The bitcoin-only {hardware} pockets Coldcard has launched a beta firmware patch for a vulnerability that additionally affected a competitor {hardware} pockets earlier this 12 months.
Ben Ma, a safety researcher who works for {hardware} pockets producer Shift Crypto, found that the Coldcard {hardware} pockets has a flaw: An attacker might trick a Coldcard consumer into sending an actual bitcoin transaction once they suppose they’re sending a “testnet” transaction – or a fee on Bitcoin’s testing community, which isn’t the identical because the mainnet.
Each testnet and mainnet bitcoin transactions, although, “have the very same transaction illustration underneath the hood,” Ma writes in his submit disclosing the vulnerability. An attacker, then, might generate a bitcoin mainnet transaction for the {hardware} pockets however make it appear like a testnet transaction. The mainnet transaction is introduced like a testnet transaction on the consumer’s pockets, making it troublesome for customers to acknowledge the error.
Ma discovered of the vulnerability after a pseudonymous researcher found the so-called “isolation bypass” assault within the French-manufactured Ledger {hardware} pockets.
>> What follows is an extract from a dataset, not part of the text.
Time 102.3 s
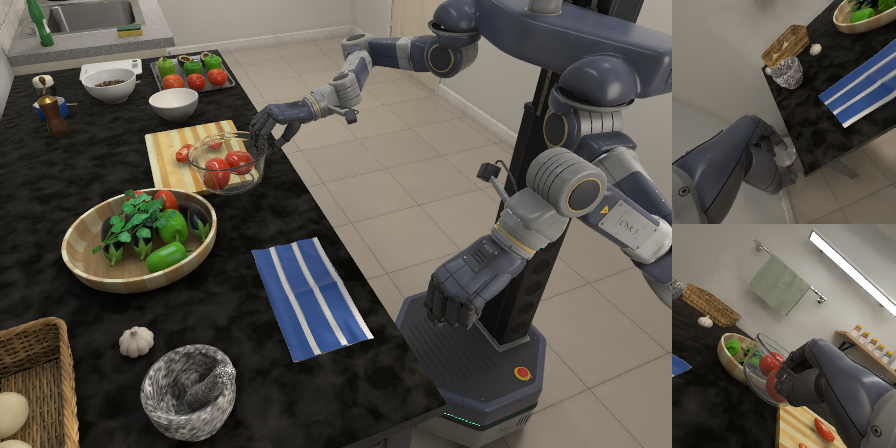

In contrast to Coldcard, Ledger helps many cash, so the bypass assault might work by tricking pockets customers into sending bitcoin once they imply to ship litecoin and bitcoin money, along with testnet BTC.
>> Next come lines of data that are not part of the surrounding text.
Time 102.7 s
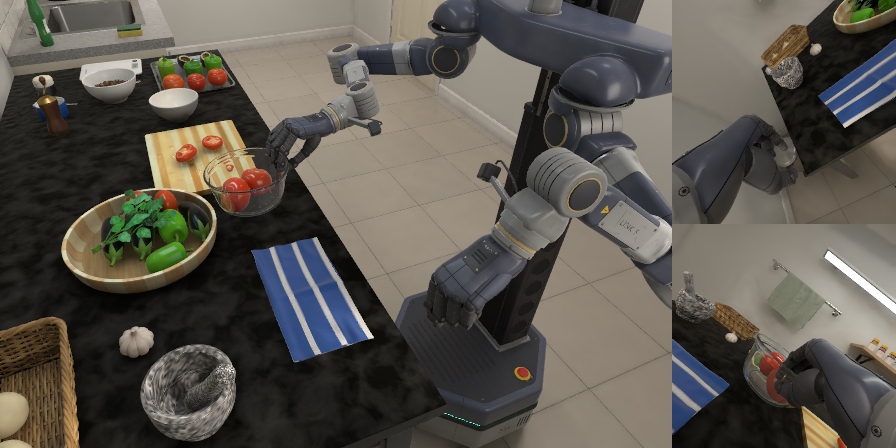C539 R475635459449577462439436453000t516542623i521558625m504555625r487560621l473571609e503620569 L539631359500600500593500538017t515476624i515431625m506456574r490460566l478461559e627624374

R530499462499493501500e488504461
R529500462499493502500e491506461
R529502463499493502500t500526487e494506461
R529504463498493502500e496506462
When the preliminary vulnerability within the Ledger pockets was disclosed, Coinkite founder and Coldcard creator Rodolfo Novak mentioned, “Coldcard doesn’t assist any shitcoins, we discover that to be the very best path,” implying that his bitcoin-only pockets could be secure because the flaw (partially) resulted from the truth that Ledger gadgets beforehand managed totally different cash utilizing the identical non-public key.
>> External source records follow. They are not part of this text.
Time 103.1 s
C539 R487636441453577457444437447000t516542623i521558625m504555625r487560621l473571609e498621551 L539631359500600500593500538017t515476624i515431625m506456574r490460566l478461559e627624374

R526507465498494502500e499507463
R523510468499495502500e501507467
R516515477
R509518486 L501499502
Since Coldcard doesn’t assist a number of cash, it theoretically shouldn’t have this downside. And it wouldn’t, if it weren’t for the truth that it may be exploited with bitcoin testnet addresses, as nicely.
If a consumer’s pc is compromised – and their Coldcard machine is unlocked and linked to that pc – then an adversary might trick them into sending actual bitcoin once they suppose they’re sending testnet bitcoin.
“The attacker merely has to persuade the consumer to e.g. ‘strive a testnet transaction’ or to purchase an ICO with testnet cash (I’ve heard there was a ICO like this not too long ago) or any variety of social engineering assaults to make the consumer carry out a testnet transaction. After the consumer confirms a testnet transaction, the attacker receives mainnet bitcoin in the identical quantity,” Ma writes within the submit.
Seeing as an attacker might execute this assault remotely, it met Shift Crypto’s standards as a crucial situation, triggering the accountable disclosure course of.
In keeping with the submit, Ma disclosed the vulnerability to Coinkite on Aug. four and Novak acknowledged it the subsequent day. On Nov. 23, Coldcard launched a beta firmware to patch the vulnerability.